In this tutorial, we will show you how to install Apache Spark on Ubuntu 20.04 LTS. For those of you who didn’t know, Apache Spark is a fast and general-purpose cluster computing system. It provides high-level APIs in Java, Scala, and Python, and also an optimized engine that supports overall execution charts. It also supports a rich set of higher-level tools including Spark SQL for SQL and structured information processing, MLlib for machine learning, GraphX for graph processing, and Spark Streaming.
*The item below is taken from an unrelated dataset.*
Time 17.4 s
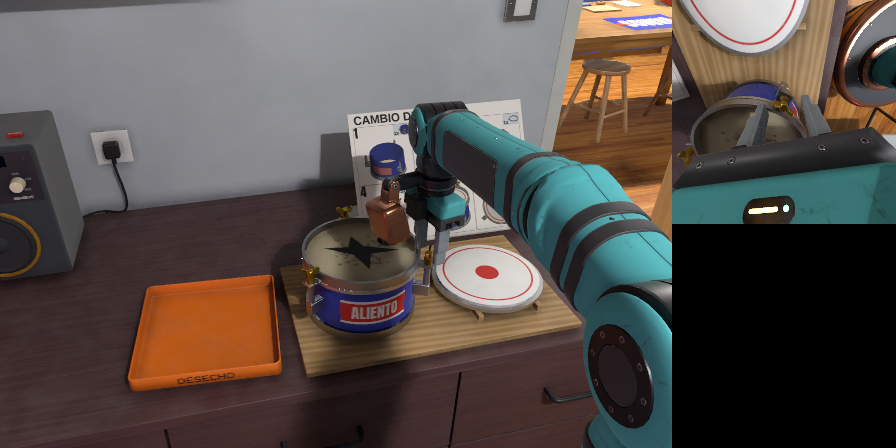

This article assumes you have at least basic knowledge of Linux, know how to use the shell, and most importantly, you host your site on your own VPS. The installation is quite simple and assumes you are running in the root account, if not you may need to add ‘sudo‘ to the commands to get root privileges. I will show you through the step by step installation Apache Spark on a 20.04 LTS (Focal Fossa) server. You can follow the same instructions for Ubuntu 18.04, 16.04, and any other Debian based distribution like Linux Mint.

Install Apache Spark on Ubuntu 20.04 LTS Focal Fossa

Step 1. First, make sure that all your system packages are up-to-date by running these following apt commands in the terminal.

sudo apt update
sudo apt upgrade

Step 2. Installing Java.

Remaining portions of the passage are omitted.